すだちをいただく。
職場の先輩からすだちをいただいた。
ミニバケツに山盛り2つ、みんなでわけてね、ということで、家族のいる私は必然的に、みんなより多めに袋に入れて持ち帰る。
子どもを迎えに行った先の実家で、三分の一を渡し、残りは冷蔵庫へ。
さあ、どうやって食べようか。
とりあえず、輪切りのすだちに砂糖をかけて、レンジで加熱し、すだちジュースを作っていただく。
次の日は、9月といえどもまだ暑い日だったので、夕飯にすだちうどんにする。
酸味が特に好きではない私にとって、お店でもなかなか選ばないメニューだが、麺類なら部活で食欲減退中の長男でも食べられるだろう。
三人兄弟のお腹を満たすべく、豚しゃぶも大量にのせて、麺つゆをかける。
どうやって食べるの?
このすだちは食べるの?
と、その美味しさに半信半疑な息子たちは口々にたずねるが、まあ、食べてみてよ、と私もどのくらいすだちを入れていいのか、あまりよくわからないまま盛り付けた。

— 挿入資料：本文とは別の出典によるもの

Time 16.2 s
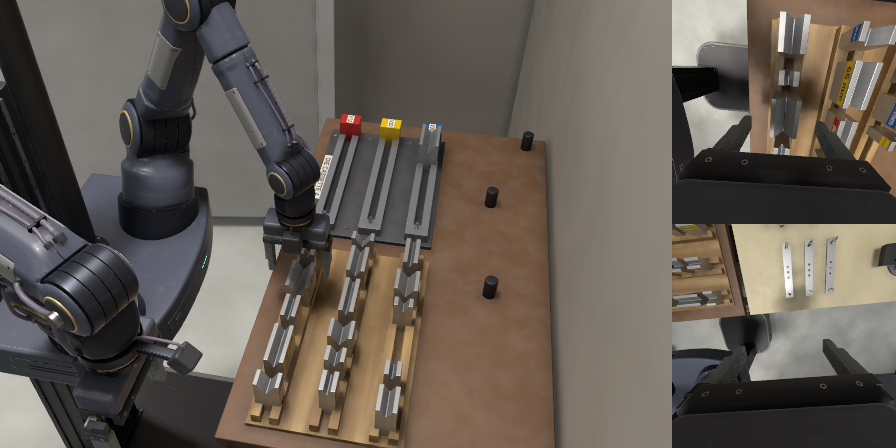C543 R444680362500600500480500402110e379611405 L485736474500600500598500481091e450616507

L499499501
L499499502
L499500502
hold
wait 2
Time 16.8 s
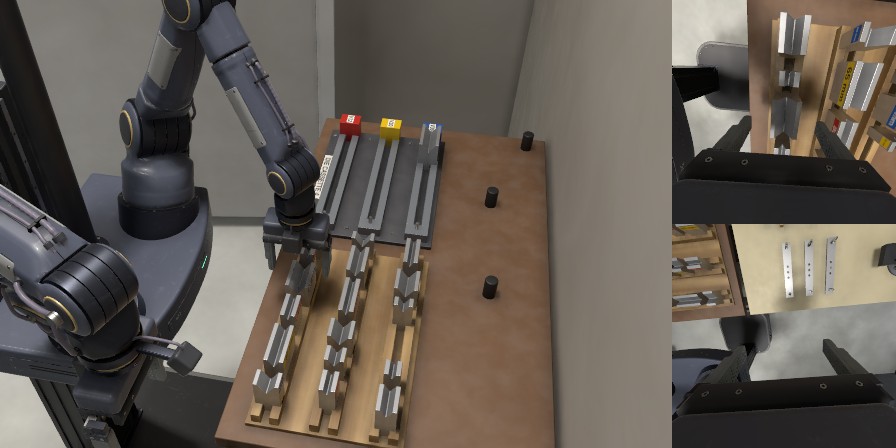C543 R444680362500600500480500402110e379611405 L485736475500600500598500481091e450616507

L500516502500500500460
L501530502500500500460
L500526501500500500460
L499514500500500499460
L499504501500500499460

食べて納得のすだちの威力、なるほど!と言いながら、どんどん食べ進められた。
これ、お父さんがいたら、すだちうどんを夕飯に出したと思う?
と、子どもたちに訊ねてしまう。
もちろん、答えはNOだ。
好き嫌いが多く、食わず嫌い、「すだちを取ってくれ」と夫に言われるのがわかりきっているのに、作る気になれない。

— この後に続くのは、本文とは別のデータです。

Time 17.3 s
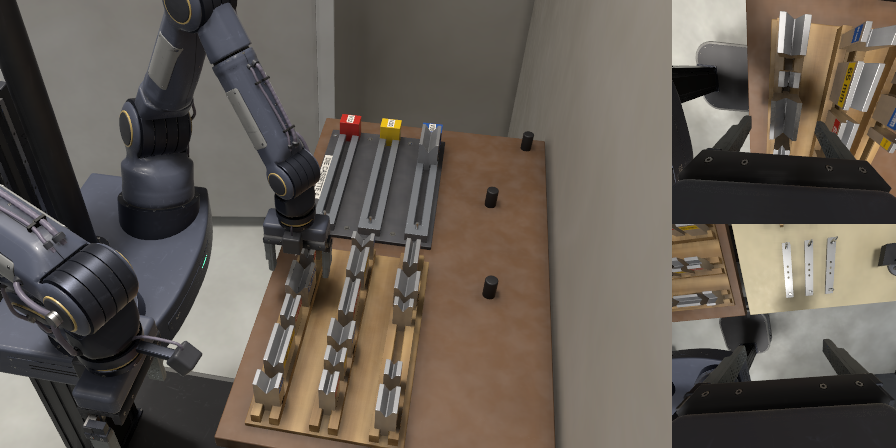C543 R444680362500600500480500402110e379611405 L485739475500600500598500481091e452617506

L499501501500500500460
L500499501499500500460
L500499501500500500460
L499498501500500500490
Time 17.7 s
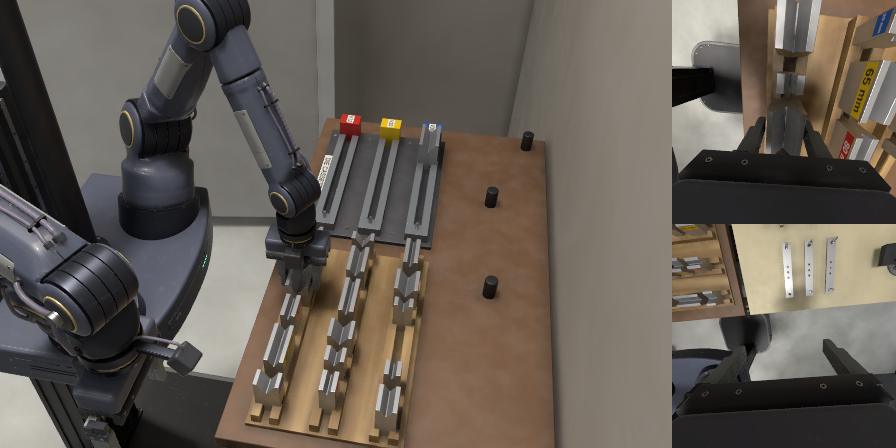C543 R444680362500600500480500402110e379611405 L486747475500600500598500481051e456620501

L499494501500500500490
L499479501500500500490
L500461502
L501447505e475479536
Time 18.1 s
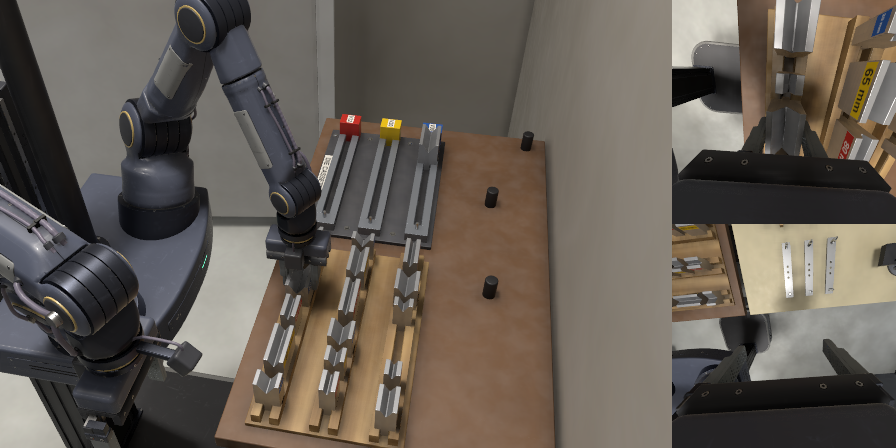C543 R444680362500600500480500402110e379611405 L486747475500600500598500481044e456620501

もともと食事を作るのが得意ではない私にとって、夫の好み通りの夕食を作るのは、ある意味簡単なことだった。7種類くらいの定番メニューを繰り返し出せば、それで良かった。
しかし、子どもができてからは、本当にそれが窮屈で重荷だった。日本に生まれてきて、これだけ豊かな和食文化があるのに、野菜や魚を食べさせなくていいのか?

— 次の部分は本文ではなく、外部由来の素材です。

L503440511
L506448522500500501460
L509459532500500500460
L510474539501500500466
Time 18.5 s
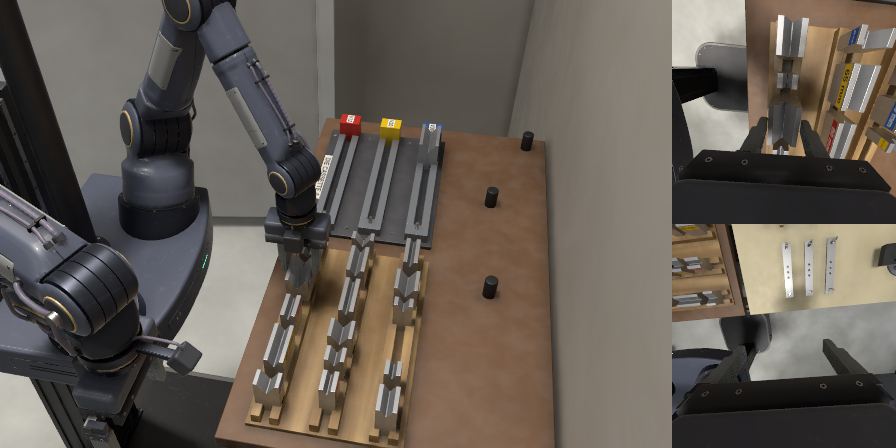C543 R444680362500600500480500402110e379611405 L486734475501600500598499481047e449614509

田畑から生まれる農作物が美味しいこの地域において、お隣さんからいただく野菜を夕飯に出せないつらさ、くやしさ、不自由さ。私にもっと料理の腕前があれば、夫の偏見を覆し、食べてもらえたかもしれないが、そんな努力ができるだけの時間も気力もない。
でも、今は。
食べ盛りのあなたたちに、どんどん食べてもらって幸せよ、と話す。
ごめんなさい、お父さんのことを悪く言うのは、よくないことと、わかってはいるのだが、本当のところを納得してもらいたい、弱い母を許してほしい。